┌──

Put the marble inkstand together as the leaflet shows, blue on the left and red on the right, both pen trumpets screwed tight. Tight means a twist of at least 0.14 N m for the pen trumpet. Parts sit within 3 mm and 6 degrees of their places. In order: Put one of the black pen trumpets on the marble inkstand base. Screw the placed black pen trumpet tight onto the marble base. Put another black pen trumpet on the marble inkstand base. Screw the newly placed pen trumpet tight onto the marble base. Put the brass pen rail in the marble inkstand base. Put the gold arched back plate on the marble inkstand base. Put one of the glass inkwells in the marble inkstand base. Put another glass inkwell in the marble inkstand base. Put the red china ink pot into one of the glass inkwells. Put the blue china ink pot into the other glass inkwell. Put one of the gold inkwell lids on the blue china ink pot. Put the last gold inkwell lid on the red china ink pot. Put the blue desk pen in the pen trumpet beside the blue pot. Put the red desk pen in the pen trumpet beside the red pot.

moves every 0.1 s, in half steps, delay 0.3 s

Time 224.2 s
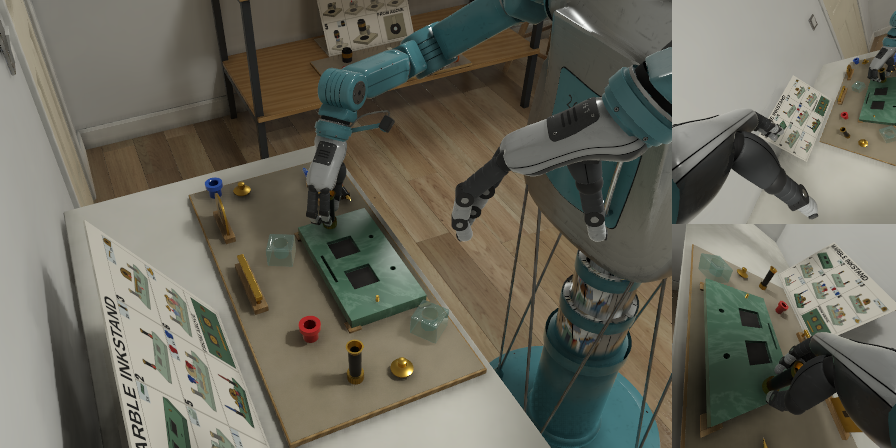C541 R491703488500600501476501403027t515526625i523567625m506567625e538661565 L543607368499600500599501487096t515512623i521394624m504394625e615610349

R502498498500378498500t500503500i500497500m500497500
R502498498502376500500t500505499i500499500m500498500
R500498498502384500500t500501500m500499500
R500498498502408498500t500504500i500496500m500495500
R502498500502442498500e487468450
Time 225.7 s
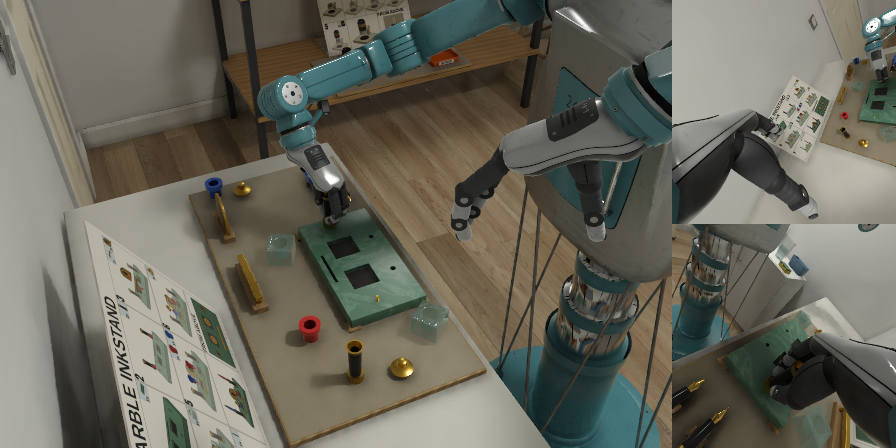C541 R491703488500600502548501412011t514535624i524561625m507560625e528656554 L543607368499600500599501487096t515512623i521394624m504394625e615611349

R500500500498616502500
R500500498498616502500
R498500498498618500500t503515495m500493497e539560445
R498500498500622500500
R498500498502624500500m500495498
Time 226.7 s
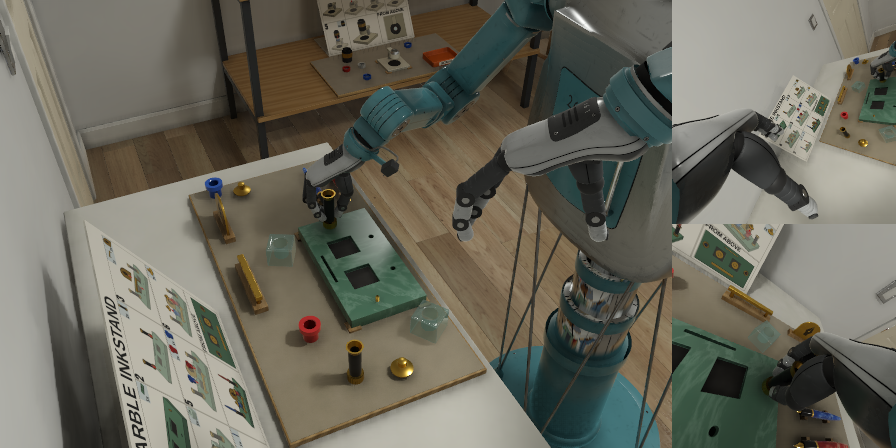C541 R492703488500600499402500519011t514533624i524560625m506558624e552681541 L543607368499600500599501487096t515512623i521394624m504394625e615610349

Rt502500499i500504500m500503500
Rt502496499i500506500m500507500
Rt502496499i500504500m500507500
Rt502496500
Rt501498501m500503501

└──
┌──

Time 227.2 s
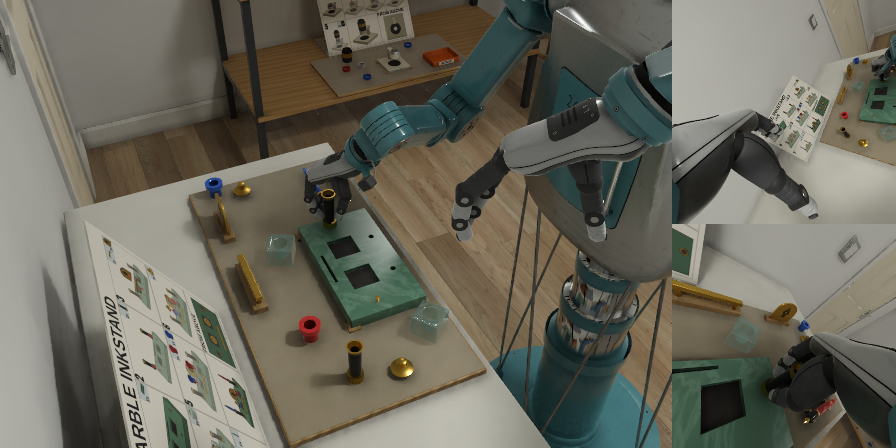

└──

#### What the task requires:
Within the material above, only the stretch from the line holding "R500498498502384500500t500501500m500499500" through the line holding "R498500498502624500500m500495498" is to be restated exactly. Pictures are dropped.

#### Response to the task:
R500498498502384500500t500501500m500499500
R500498498502408498500t500504500i500496500m500495500
R502498500502442498500e487468450
Time 225.7 s
C541 R491703488500600502548501412011t514535624i524561625m507560625e528656554 L543607368499600500599501487096t515512623i521394624m504394625e615611349

R500500500498616502500
R500500498498616502500
R498500498498618500500t503515495m500493497e539560445
R498500498500622500500
R498500498502624500500m500495498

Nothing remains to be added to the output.